Пленница, чуть порозовев, опустила глаза вниз, рассматривая густой, золотистого оттенка бульон, что был в чаше. Затем, посмотрев на женщину, девушка ответила:
— Нет. Не думаю, что это когда-нибудь случится, — она чуть улыбнулась, — к тому же, я рада, что у меня есть возможность поухаживать за тобой.
— Ты хочешь сказать, что он прогнал тебя? — глядя на Лею с недоверием, проницательно продолжала допытываться Бренда.
— Да, — пленница, ощутив, как к глазам подступили слезы, часто-часто заморгала.
— Не думаю, что ты задержишься здесь надолго, — чуть улыбнулась женщина, повторяя ранее сказанные слова, и тут же скривилась от боли — ее лицо по-прежнему болело после ударов.
Девушка сочувственно посмотрела на нее. Затем, когда боль стихла, Бренда вопрошающе посмотрела на Лею, и та ответила:
— Если он забудет обо мне я, скорее всего, буду рада.
Медведица вытаращила глаза:
— Да ты в своем уме? — сокрушенно произнесла Бренда. — Такие, как он — не забывают.

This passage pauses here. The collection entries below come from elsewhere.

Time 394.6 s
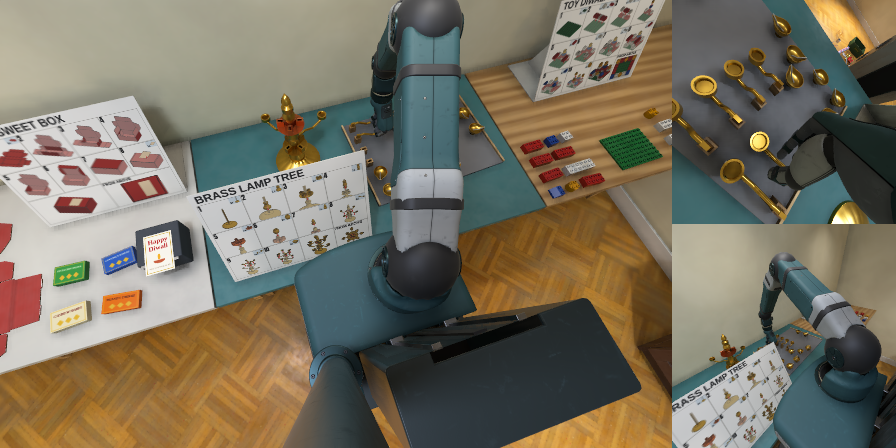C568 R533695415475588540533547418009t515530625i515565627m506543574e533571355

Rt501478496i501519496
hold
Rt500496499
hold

Красавица, на миг, смежила веки. Она понимала, что женщина была права…
Стоял душистый, удивительно теплый для этих земель, вечер. Леа, прислонившись к забору, наслаждалась своим одиночеством. Совсем недавно она в очередной раз напоила Бренду лечебным бульоном, сваренным местной кухаркой, в народе прозванной еще и знахаркой. Благодарная медведица, вскоре, сладко заснула — об этом свидетельствовал ее храп.

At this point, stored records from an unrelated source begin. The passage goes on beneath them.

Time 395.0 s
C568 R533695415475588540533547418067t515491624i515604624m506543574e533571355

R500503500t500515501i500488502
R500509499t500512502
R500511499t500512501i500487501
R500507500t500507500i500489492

Девушка, сначала, тоже хотела прилечь отдохнуть — для нее имелась и свободная кровать, и чистая постель, но что-то, невероятно томящееся в груди, отчего внутри, там, где поговаривали, спрятана душа, становилось сладко-тоскливо, не давало ей этого сделать.
Вместо сна Леа предпочла уединение. Она с жадностью втянула воздух — он был восхитителен, пропитан полынью, крапивой и ночными цветами. Девушка, запрокинув голову, вгляделась в небо — оно, стремительно темнея, стало чернильно-синим. Тут же, на небосводе царственно взошел тонкий серп луны в компании россыпи блестящих, таких далеких звезд. Вид наверх завораживал и настраивал на столь важные, для каждой души, вопросы.